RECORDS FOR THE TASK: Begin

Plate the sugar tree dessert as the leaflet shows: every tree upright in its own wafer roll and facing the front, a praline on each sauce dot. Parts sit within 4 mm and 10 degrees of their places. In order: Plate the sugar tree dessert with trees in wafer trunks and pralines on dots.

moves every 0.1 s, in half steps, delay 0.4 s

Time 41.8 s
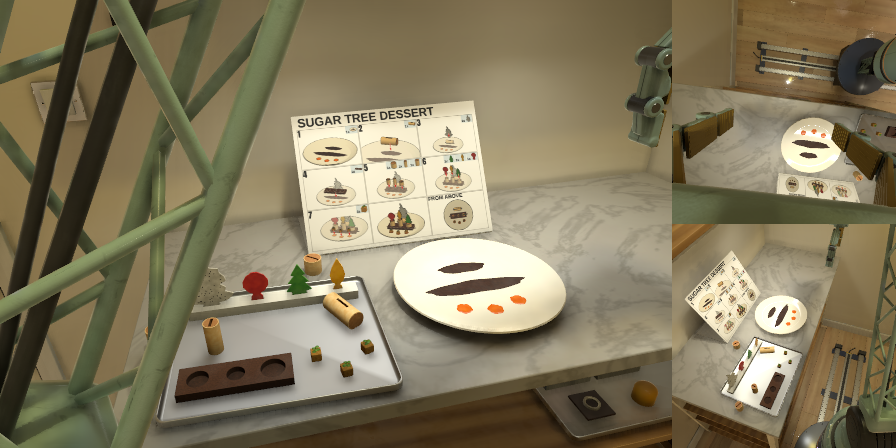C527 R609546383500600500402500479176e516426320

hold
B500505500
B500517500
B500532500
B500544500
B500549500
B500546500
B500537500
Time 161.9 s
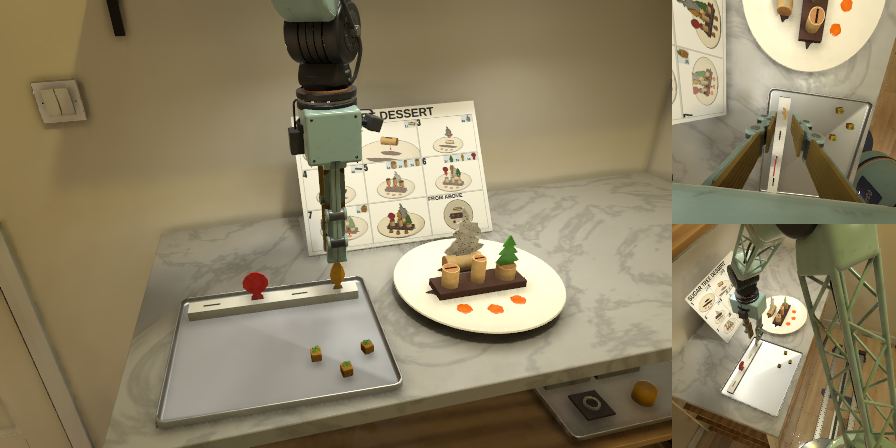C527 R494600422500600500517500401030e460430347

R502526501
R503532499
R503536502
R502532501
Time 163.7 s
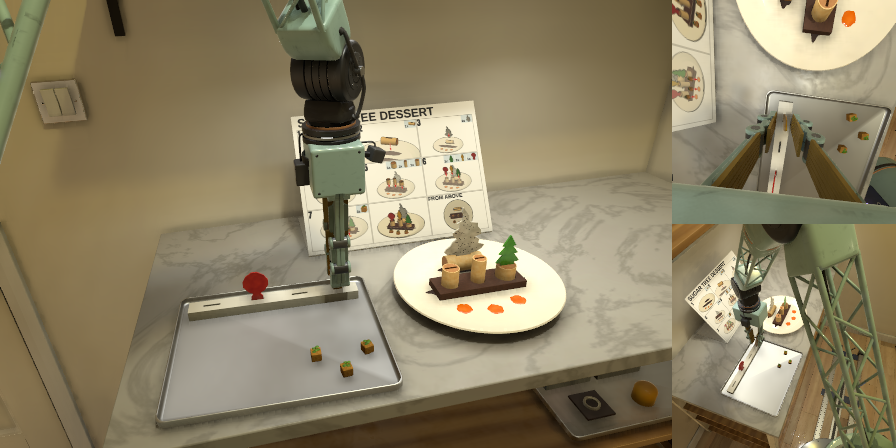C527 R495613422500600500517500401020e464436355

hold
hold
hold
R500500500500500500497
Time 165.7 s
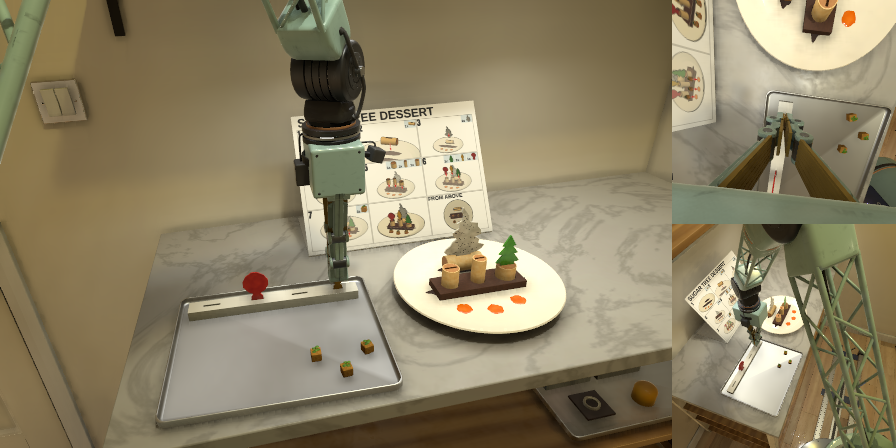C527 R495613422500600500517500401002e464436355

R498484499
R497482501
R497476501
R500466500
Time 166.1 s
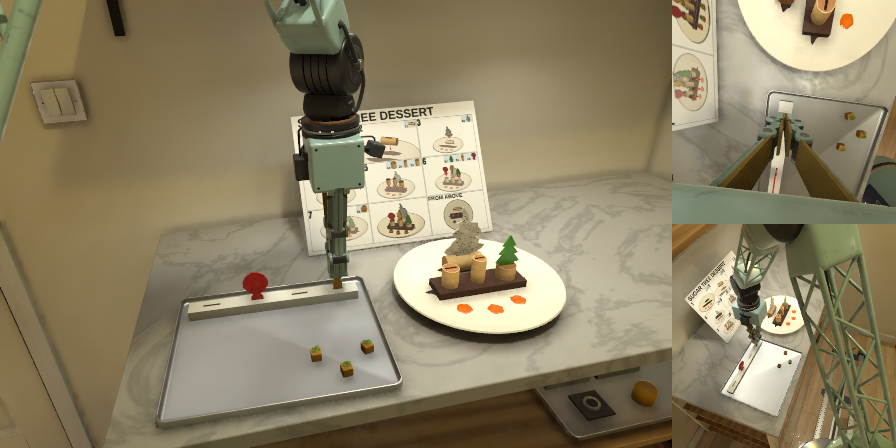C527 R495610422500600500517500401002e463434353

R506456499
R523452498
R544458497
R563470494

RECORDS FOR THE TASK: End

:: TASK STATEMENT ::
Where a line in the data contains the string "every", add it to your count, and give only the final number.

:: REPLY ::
2